河瀬直美監督ドキュメント映画『東京2020オリンピックSIDE:B』には、なぜ「最も重要な人物」が1秒も映らないのかという話
河瀬直美監督が東京五輪ドキュメンタリーを撮る、と報じられた時、左派からよく引き合いに出されたのはベルリン五輪におけるレニ・リーフェンシュタールだった。要はリーフェンシュタールがナチス政権にそうしたような、東京五輪を美化するプロパガンダになるのではないかという危惧である。
先月に公開された『東京2020オリンピックSIDE:A』を見た時、その心配は杞憂に終わったと感じた。そこにあるのは良くも悪くも監督のメッセージが脱主体化された、東京五輪に参加する各国の選手たちの肖像、さまざまな思いをつないだグラフィティ的な作品になっていたからだ。そこにあるのは良質ではあるが凡庸な記録映画であって、リーフェンシュタールの作品のような強烈な求心力やプロパガンダ性はない。
しかし、である。では『SIDE:B』も『SIDE:A』と同じように、凡庸かつ良質なドキュメントになりえているのかというと、ちょっとこれがそうではないのである。「監督の意見を交えず、人々の肖像をつなぐ」という手法はそのままなのだが、『SIDE:A』に比べてさらにその「つなぎ」が短くなり、「グラフィティ化」が加速しているのだ。
まあわからなくもない。『SIDE:B』に登場するのは森喜朗、橋本聖子、小池百合子、あるいはその反対に激烈な反対運動を展開するデモ隊である。強烈なエゴと政治性を持つ彼らのインタビューを延々と流したのでは左右どちらかからプロパガンダだリーフェンシュタールだと言われてしまう、という意図が監督にはあるのだろう。
しかしである。それにしてもである。『SIDE:A』ではまだしも、選手のインタビューをまともにつないだ数分単位のつなぎであったものが、『SIDE:B』ではそれこそ、数十秒から数秒という単位でインタビュー映像がぶつ切りにされるのである。
この映画の冒頭は東京五輪の延期をめぐる会議から始まる。
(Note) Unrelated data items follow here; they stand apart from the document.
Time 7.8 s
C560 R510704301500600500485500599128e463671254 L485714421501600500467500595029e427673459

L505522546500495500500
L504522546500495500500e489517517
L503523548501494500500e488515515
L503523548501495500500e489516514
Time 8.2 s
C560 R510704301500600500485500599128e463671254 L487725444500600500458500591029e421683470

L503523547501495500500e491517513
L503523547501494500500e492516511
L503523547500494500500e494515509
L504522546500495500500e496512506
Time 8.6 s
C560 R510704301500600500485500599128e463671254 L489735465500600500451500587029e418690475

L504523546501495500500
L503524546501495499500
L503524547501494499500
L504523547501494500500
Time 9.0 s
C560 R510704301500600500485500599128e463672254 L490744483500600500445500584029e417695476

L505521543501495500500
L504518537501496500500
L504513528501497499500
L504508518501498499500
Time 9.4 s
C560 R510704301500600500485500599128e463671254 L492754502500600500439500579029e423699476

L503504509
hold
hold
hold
さまざまな組織委員会の関係者が会議室で激論を交わしている。「変更をした場合ですね、スポンサー企業に対する…」「17日間という開催期間をね、見直す必要が…」一字一句覚えているわけではないが、これくらいの長さで映像は次々と組織委員会の各界の大物たちの言葉をカットバックで繋いでいく。『シン•ゴジラ』を思わせる、スピード感のあるいい演出である。(画面の白抜き大文字など、明らかに影響を受けていると思う)なるほど、これは全体の予告のようなもので、ここから本編ではさらに大会の本質に踏み込んでいくのだな、と思って最初は見ていた。
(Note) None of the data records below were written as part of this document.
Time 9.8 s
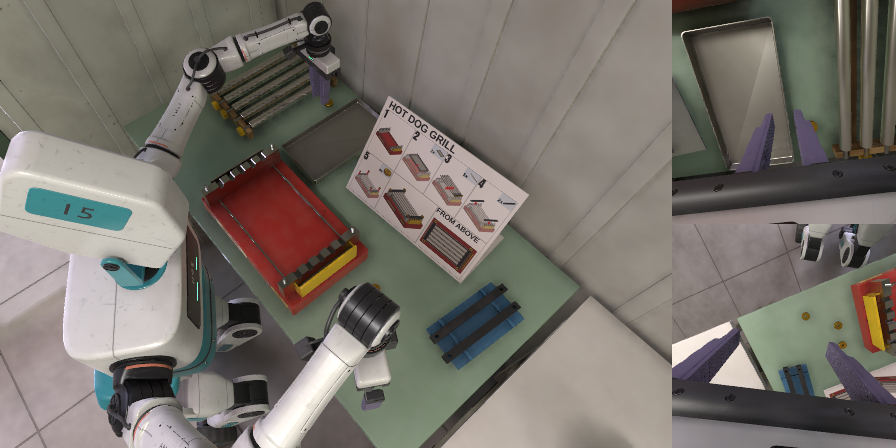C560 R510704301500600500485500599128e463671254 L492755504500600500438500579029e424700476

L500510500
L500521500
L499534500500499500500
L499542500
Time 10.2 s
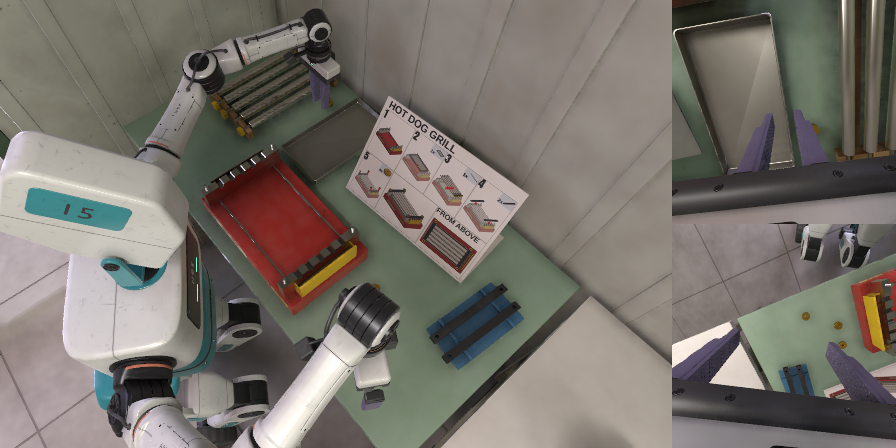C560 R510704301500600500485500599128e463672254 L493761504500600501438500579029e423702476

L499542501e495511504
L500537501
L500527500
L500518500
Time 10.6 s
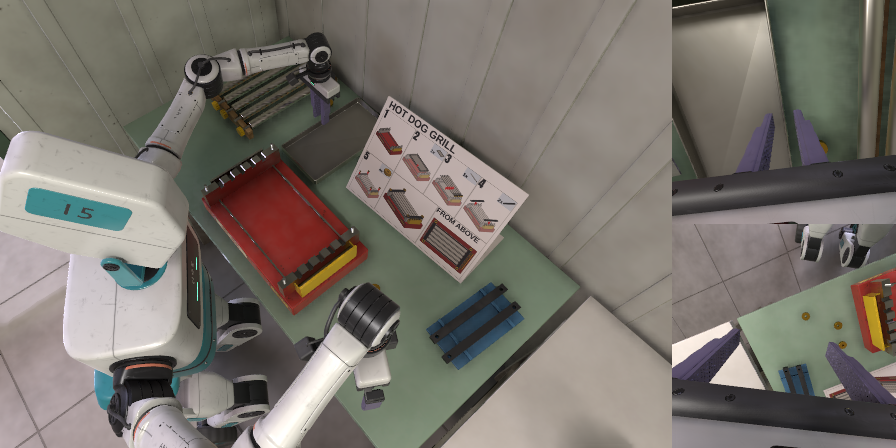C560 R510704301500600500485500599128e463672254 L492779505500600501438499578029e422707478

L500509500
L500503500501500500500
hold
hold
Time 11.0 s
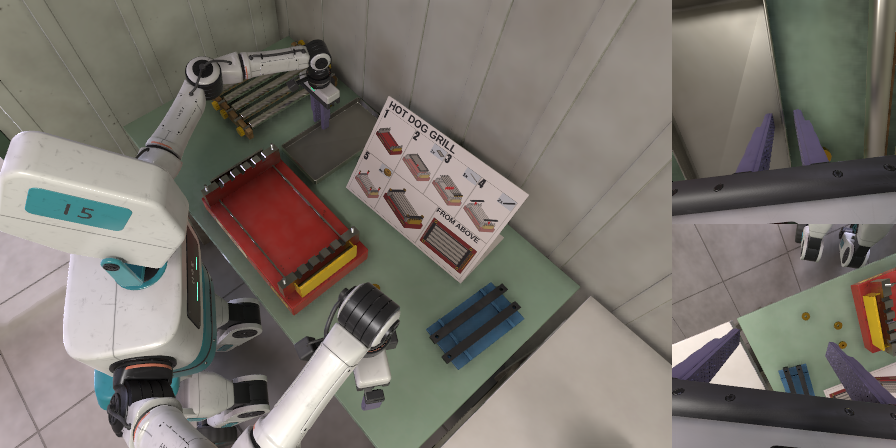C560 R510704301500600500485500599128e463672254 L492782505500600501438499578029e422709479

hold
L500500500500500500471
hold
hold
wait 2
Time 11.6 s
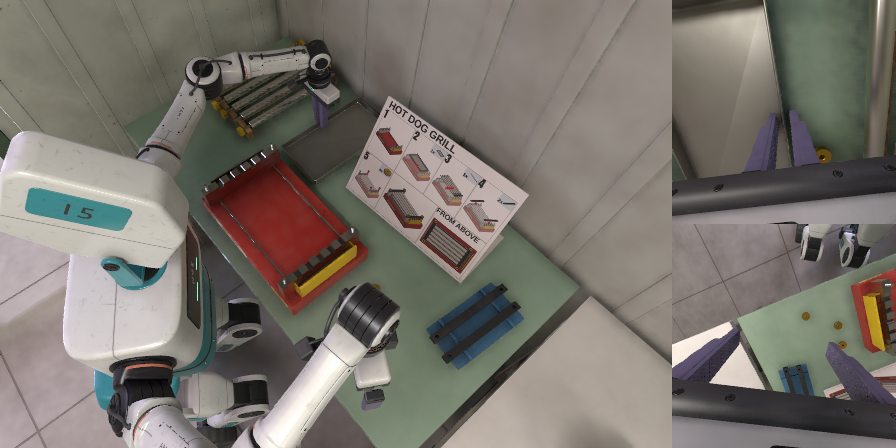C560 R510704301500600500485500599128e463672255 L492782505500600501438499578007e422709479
しかし違うのである。全編この調子なのだ。五輪開催に何か問題が起きるたびに関係者のインタビューをカットバックでつなぐのだが、それらは冒頭の「予告編」と同じ数十秒から数秒に切り刻まれた発言映像のカットバックの連続で、観客に彼らの発言の全文は決して見せないのである。いったい誰がどういう意見を持ち、どういう対立のもとに何が論じられているのかを観客が理解できるだけの長さを、河瀬監督は映像に与えない。「色々な人が色々な意見を持って、色々なことを言っていますね」ということしかわからなくなるまで、河瀬直美監督は徹底的にインタビューを切り刻んで「脱•意味化」するのである。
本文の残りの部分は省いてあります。